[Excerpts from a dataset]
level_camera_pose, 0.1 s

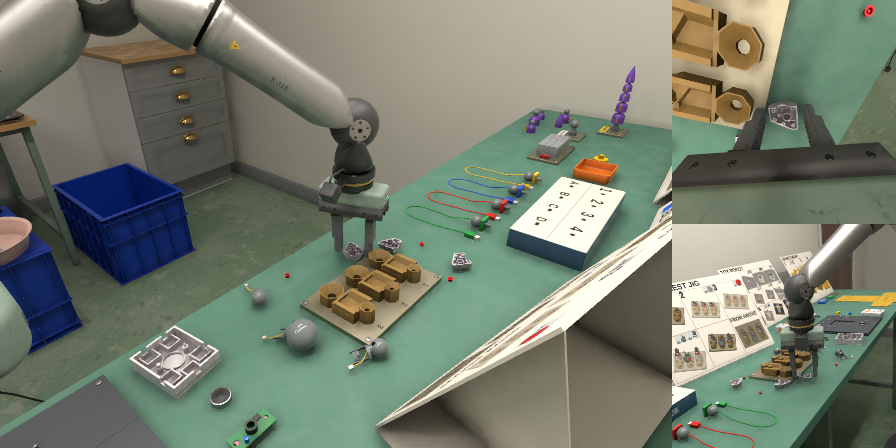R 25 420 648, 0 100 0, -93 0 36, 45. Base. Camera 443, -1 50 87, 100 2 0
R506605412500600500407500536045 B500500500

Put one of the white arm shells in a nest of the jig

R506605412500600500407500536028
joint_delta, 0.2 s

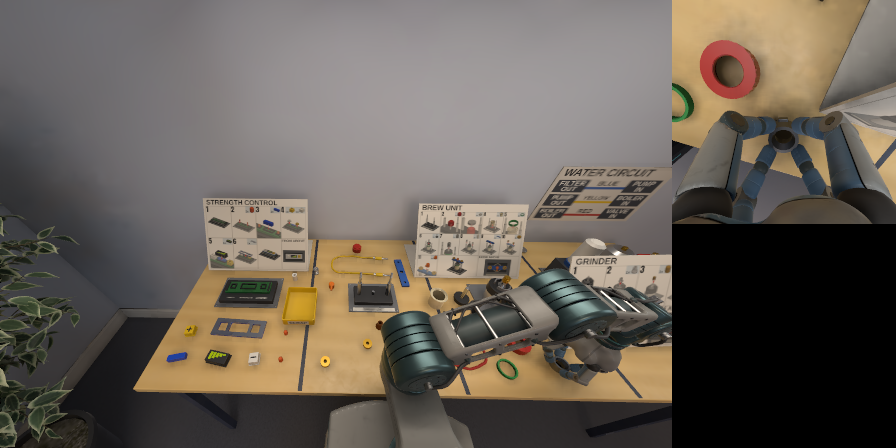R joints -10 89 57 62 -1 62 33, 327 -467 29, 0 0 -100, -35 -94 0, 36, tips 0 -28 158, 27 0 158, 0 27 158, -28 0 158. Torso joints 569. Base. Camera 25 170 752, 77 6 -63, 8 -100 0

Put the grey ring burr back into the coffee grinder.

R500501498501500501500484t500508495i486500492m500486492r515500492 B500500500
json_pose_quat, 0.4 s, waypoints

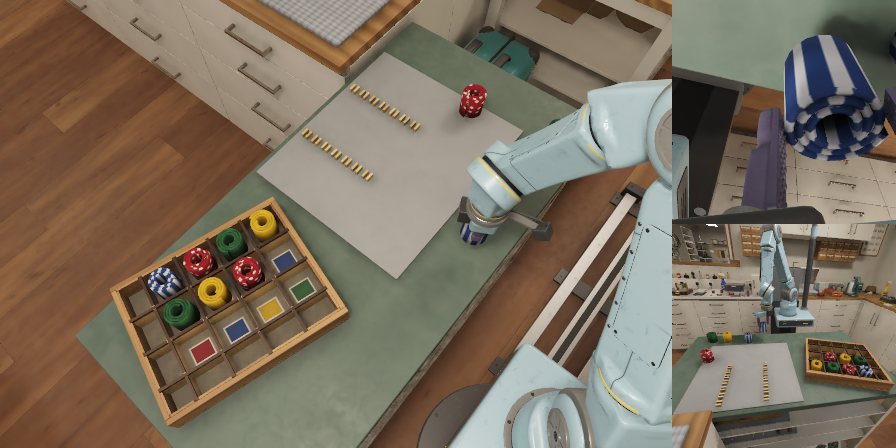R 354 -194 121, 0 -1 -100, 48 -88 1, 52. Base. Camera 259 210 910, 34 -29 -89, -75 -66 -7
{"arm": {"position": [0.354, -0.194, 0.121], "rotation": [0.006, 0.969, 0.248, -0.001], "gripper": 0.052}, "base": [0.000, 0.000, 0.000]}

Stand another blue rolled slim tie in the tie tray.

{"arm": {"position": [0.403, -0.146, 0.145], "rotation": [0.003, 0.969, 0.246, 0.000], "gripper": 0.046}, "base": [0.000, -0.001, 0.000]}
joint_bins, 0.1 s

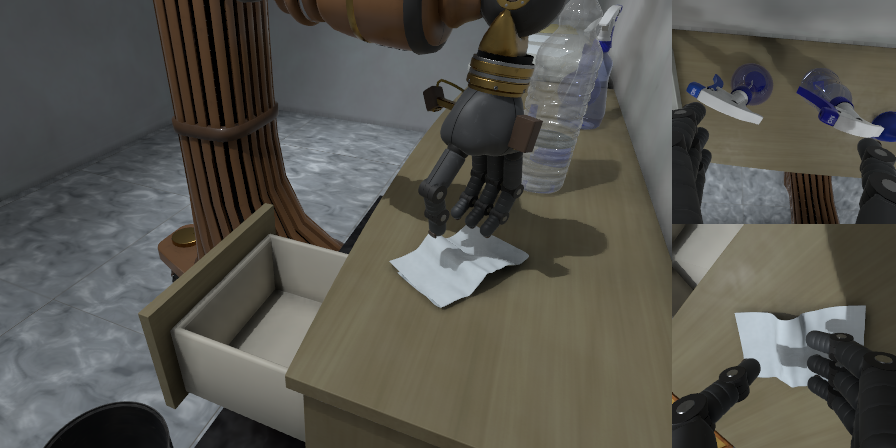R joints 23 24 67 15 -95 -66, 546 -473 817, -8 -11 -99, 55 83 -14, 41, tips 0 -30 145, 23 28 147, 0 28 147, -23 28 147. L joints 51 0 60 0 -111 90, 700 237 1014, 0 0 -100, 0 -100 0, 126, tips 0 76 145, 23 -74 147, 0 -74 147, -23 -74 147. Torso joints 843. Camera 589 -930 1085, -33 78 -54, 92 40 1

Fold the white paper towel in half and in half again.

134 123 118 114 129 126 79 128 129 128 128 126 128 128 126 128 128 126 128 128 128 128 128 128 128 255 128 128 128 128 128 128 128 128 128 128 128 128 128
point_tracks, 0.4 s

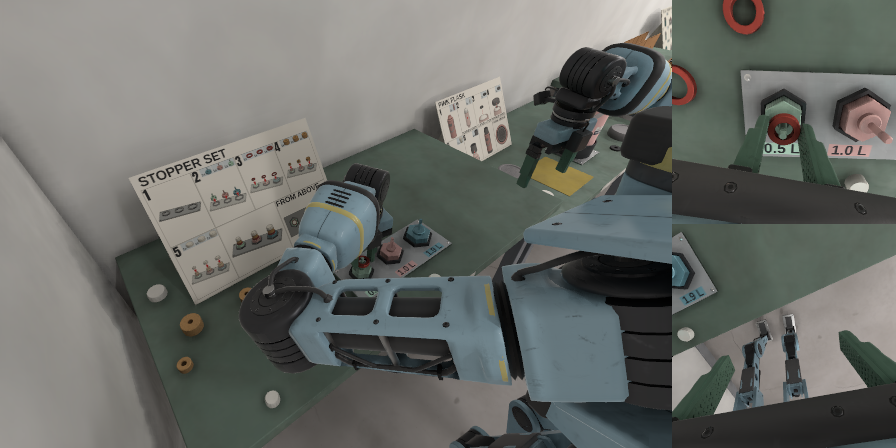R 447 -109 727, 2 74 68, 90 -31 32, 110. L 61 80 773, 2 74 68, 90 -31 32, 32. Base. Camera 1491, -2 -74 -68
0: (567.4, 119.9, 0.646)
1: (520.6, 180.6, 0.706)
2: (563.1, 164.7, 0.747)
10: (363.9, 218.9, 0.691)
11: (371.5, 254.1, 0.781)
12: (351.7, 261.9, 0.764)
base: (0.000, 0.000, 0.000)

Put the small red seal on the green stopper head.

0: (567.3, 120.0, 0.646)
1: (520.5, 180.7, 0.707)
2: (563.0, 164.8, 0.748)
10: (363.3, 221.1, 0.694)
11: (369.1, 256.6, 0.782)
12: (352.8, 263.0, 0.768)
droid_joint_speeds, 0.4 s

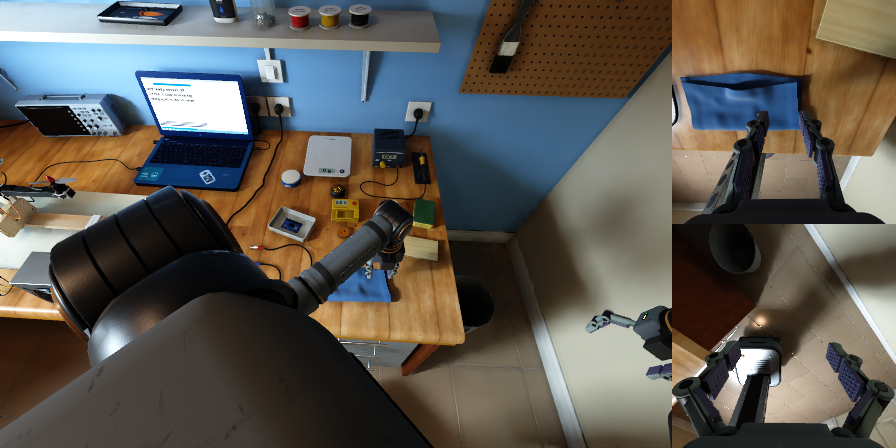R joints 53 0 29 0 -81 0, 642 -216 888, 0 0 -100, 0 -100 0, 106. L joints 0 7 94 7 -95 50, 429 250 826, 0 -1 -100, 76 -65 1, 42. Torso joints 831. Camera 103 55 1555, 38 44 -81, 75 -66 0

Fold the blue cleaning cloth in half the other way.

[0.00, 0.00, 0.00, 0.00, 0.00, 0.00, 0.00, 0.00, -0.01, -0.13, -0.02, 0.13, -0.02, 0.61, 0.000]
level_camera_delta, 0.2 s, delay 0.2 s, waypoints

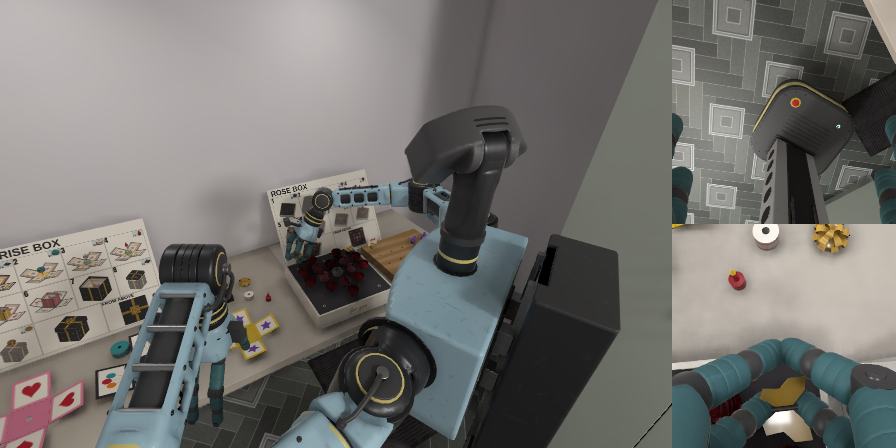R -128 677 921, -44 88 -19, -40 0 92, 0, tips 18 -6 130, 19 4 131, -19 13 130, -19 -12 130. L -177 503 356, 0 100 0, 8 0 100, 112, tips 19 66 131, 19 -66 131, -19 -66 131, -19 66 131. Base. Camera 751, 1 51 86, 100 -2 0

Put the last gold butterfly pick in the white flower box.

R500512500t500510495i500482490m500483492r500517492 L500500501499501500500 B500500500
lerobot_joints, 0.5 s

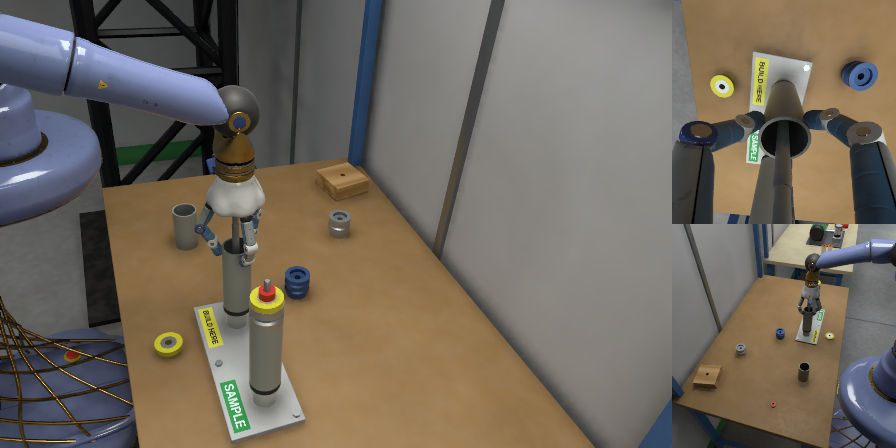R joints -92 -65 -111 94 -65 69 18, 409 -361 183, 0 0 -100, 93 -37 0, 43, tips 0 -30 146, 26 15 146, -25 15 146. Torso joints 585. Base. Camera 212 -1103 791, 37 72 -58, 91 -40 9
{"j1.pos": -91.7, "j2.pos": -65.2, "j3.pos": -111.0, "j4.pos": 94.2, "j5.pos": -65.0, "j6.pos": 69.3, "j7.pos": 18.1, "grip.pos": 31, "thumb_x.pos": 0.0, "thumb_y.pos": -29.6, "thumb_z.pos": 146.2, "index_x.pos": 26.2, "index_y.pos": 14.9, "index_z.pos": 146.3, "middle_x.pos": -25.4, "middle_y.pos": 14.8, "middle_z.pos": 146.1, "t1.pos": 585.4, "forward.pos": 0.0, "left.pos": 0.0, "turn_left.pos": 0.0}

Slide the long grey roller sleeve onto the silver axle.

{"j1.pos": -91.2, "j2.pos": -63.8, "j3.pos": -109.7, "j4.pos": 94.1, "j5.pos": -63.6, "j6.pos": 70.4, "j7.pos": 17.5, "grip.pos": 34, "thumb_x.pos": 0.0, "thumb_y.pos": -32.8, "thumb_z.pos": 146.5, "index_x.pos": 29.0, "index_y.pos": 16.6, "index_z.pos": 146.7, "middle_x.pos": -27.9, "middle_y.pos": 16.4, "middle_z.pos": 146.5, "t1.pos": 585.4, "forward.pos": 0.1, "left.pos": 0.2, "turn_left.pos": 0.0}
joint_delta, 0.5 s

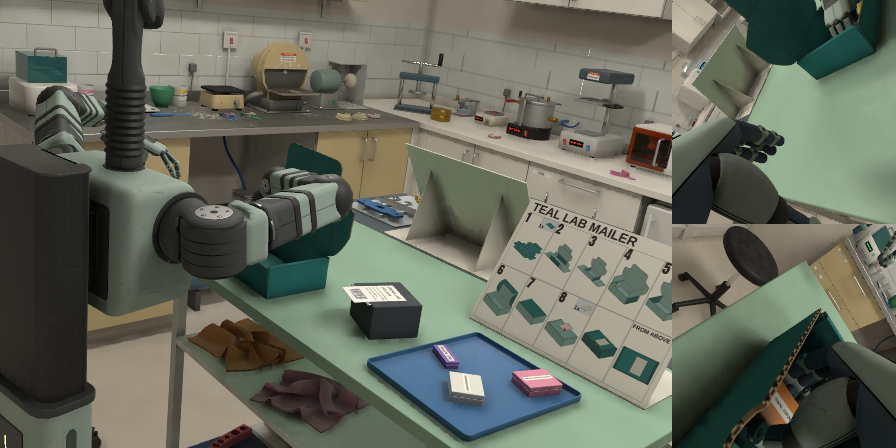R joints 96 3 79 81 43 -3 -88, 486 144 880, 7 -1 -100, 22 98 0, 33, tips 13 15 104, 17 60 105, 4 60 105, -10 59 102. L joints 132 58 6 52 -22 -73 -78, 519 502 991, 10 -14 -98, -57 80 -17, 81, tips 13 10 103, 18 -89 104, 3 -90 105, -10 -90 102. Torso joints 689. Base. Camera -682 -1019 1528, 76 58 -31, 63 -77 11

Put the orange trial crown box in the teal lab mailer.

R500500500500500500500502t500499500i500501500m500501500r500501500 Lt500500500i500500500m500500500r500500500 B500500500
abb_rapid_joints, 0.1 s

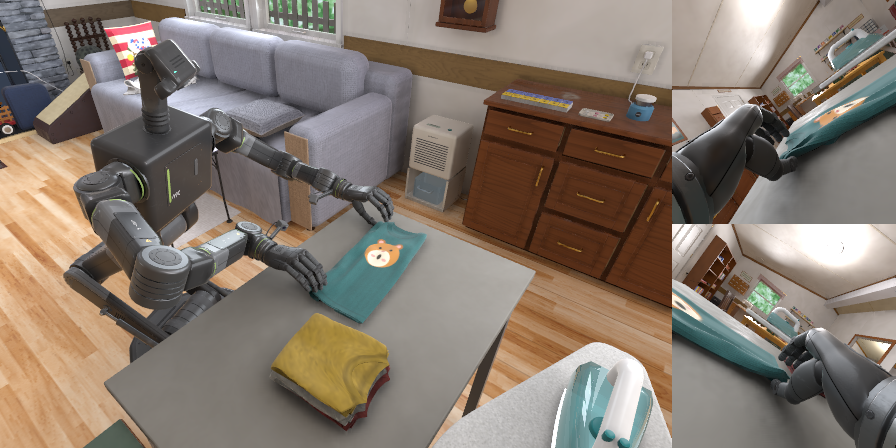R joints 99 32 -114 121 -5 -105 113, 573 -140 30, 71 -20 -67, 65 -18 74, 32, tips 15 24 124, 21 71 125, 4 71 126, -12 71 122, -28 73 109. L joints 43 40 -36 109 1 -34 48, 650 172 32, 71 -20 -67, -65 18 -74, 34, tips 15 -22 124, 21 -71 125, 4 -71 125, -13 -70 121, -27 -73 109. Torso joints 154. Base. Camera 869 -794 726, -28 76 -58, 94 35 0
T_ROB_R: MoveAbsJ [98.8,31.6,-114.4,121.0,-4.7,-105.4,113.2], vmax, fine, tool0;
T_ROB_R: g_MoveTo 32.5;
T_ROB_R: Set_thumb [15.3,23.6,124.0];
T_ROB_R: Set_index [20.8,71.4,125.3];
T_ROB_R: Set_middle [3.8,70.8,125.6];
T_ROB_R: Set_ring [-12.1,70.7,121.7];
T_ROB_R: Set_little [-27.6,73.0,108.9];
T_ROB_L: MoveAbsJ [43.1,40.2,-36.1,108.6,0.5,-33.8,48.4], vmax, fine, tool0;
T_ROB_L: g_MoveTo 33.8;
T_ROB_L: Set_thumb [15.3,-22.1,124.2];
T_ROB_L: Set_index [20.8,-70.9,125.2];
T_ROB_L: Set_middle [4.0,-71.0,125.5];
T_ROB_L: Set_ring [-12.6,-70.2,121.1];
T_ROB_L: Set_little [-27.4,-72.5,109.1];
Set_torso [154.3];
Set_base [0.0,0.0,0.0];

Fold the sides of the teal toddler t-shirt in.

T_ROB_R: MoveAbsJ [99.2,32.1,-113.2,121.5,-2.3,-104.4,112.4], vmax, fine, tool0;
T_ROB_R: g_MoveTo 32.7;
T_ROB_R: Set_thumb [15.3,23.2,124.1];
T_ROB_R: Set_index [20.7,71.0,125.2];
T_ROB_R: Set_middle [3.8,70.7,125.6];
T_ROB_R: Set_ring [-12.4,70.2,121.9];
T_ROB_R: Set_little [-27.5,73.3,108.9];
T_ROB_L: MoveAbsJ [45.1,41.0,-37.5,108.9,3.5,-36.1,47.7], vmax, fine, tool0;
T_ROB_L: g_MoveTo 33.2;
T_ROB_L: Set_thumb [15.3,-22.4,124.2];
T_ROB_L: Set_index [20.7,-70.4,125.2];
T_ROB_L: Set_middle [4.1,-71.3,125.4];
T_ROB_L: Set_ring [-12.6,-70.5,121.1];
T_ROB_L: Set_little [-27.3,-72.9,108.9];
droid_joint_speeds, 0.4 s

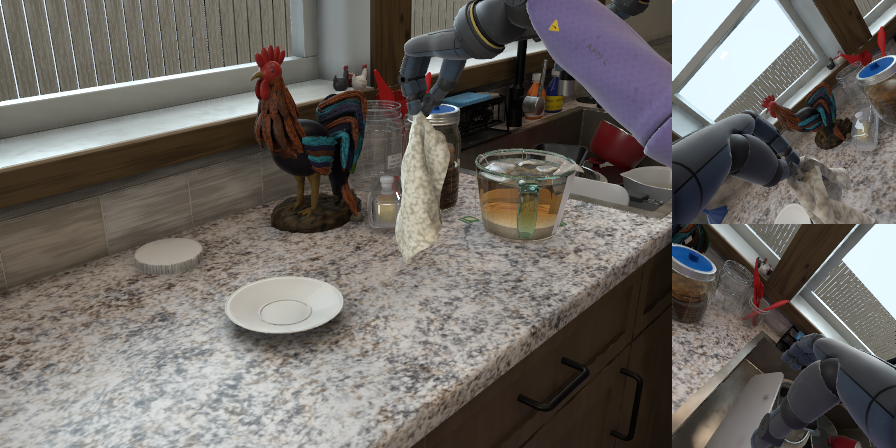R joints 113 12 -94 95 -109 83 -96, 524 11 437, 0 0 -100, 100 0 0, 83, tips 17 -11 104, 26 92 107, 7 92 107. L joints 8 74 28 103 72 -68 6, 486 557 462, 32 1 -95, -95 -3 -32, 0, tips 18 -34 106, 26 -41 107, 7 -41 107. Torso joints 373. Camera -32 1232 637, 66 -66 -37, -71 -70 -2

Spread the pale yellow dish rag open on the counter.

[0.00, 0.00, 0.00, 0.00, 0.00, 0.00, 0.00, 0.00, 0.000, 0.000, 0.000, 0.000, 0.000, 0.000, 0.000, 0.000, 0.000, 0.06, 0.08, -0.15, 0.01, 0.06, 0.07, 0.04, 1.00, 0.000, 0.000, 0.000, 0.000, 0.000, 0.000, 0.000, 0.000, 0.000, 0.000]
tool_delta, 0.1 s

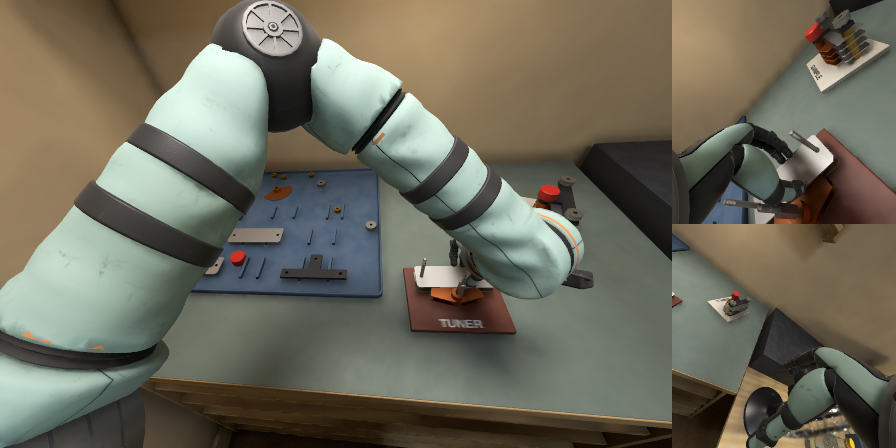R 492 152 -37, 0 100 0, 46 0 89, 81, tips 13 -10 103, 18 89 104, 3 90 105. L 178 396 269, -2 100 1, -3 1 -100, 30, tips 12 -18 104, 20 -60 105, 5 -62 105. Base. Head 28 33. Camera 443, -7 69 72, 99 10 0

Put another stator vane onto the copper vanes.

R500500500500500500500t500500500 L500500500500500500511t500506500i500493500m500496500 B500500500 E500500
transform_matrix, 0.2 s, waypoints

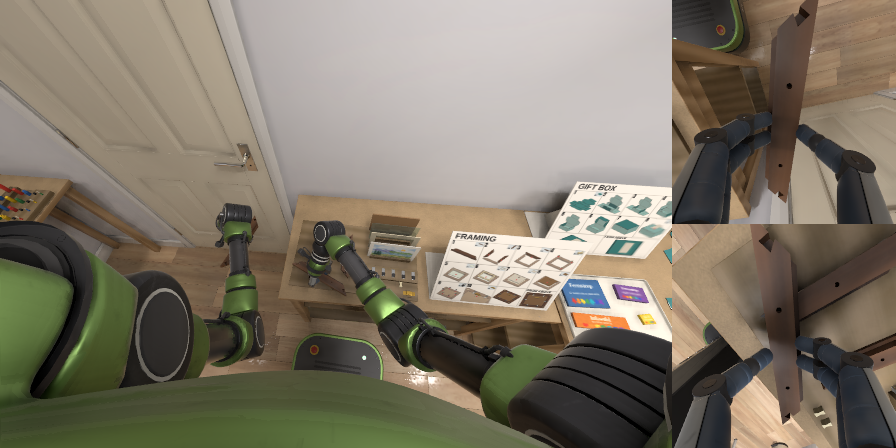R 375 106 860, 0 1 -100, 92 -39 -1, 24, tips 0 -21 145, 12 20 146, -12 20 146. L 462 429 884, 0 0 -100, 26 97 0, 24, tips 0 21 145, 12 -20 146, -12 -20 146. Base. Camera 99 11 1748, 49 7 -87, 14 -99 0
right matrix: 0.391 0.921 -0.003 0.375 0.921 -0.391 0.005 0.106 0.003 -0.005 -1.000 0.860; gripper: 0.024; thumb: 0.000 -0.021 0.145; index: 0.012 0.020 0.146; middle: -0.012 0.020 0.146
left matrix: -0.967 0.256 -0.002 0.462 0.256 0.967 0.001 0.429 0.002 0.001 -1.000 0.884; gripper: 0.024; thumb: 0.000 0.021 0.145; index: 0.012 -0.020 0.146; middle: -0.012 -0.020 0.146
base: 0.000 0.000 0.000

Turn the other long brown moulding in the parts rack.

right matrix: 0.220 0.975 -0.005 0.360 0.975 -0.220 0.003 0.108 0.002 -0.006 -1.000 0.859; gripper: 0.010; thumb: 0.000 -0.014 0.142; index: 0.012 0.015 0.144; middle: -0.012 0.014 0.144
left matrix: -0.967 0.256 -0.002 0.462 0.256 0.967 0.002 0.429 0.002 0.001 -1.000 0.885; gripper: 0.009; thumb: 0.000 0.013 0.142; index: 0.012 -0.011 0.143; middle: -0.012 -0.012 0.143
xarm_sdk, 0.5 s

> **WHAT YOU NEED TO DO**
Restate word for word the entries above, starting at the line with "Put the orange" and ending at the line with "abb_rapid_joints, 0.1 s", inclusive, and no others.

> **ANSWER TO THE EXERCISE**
Put the orange trial crown box in the teal lab mailer.

R500500500500500500500502t500499500i500501500m500501500r500501500 Lt500500500i500500500m500500500r500500500 B500500500
abb_rapid_joints, 0.1 s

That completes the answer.